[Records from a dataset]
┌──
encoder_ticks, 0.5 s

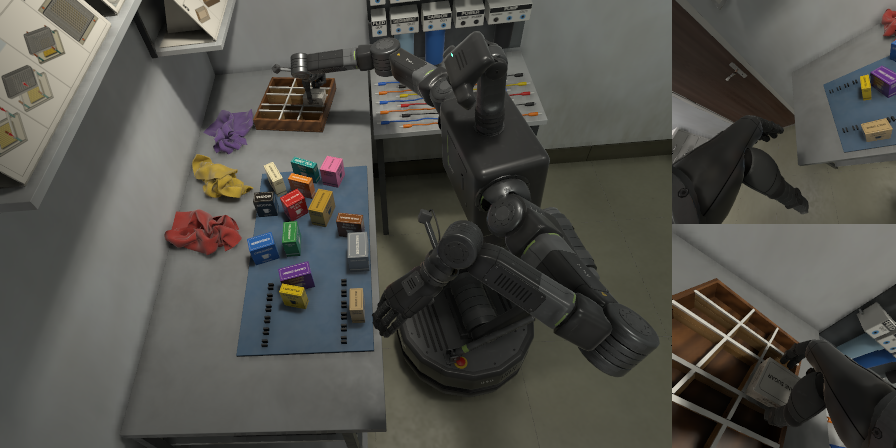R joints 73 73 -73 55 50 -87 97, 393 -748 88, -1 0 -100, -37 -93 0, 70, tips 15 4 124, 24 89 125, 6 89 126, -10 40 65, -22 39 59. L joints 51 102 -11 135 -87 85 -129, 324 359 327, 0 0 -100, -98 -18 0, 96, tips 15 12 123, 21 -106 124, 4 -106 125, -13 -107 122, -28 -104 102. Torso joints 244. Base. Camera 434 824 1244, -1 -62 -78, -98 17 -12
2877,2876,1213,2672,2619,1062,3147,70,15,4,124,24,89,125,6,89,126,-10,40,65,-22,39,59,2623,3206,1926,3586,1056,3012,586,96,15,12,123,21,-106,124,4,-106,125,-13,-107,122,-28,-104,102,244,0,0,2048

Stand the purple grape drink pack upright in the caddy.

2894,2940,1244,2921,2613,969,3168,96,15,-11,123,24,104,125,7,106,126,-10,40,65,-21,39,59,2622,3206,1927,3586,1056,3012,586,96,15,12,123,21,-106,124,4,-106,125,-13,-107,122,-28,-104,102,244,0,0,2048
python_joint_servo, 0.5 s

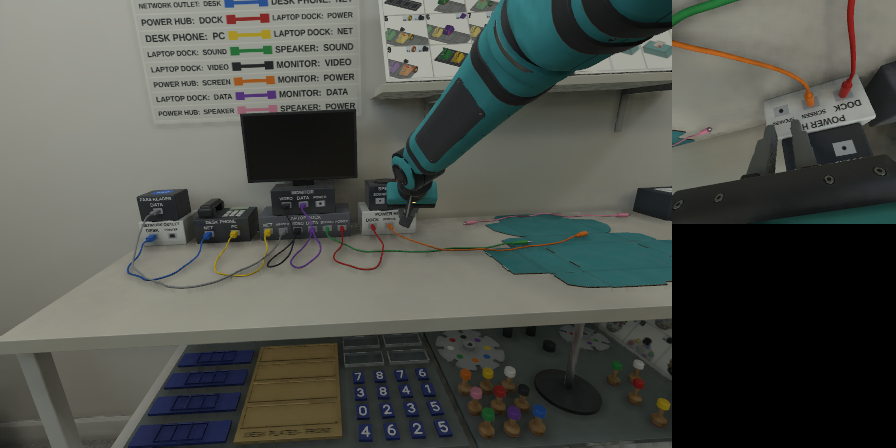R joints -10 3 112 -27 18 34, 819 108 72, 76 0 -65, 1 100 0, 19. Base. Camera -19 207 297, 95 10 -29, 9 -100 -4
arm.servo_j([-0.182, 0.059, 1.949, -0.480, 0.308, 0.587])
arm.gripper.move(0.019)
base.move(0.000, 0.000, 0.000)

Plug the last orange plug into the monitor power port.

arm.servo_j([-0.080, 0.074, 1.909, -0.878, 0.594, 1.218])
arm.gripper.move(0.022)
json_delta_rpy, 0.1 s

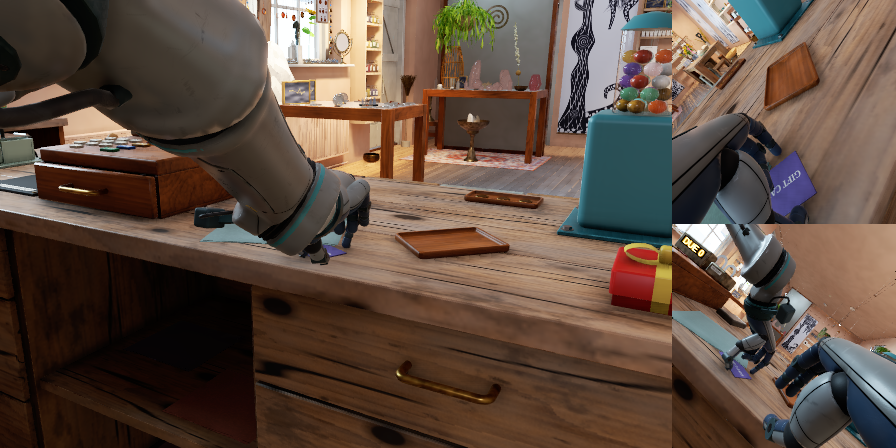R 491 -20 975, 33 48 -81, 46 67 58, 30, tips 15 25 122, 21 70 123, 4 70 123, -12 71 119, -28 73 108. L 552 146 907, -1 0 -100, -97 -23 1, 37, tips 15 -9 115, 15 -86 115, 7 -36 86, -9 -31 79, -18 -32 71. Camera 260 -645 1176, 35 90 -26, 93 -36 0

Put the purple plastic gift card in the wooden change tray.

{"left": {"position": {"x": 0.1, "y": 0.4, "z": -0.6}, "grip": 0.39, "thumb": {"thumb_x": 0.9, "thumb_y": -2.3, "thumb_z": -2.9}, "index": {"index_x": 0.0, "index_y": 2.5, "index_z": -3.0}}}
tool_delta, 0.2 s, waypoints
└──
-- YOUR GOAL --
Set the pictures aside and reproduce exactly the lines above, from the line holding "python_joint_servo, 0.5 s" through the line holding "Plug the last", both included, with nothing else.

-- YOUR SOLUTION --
python_joint_servo, 0.5 s

R joints -10 3 112 -27 18 34, 819 108 72, 76 0 -65, 1 100 0, 19. Base. Camera -19 207 297, 95 10 -29, 9 -100 -4
arm.servo_j([-0.182, 0.059, 1.949, -0.480, 0.308, 0.587])
arm.gripper.move(0.019)
base.move(0.000, 0.000, 0.000)

Plug the last orange plug into the monitor power port.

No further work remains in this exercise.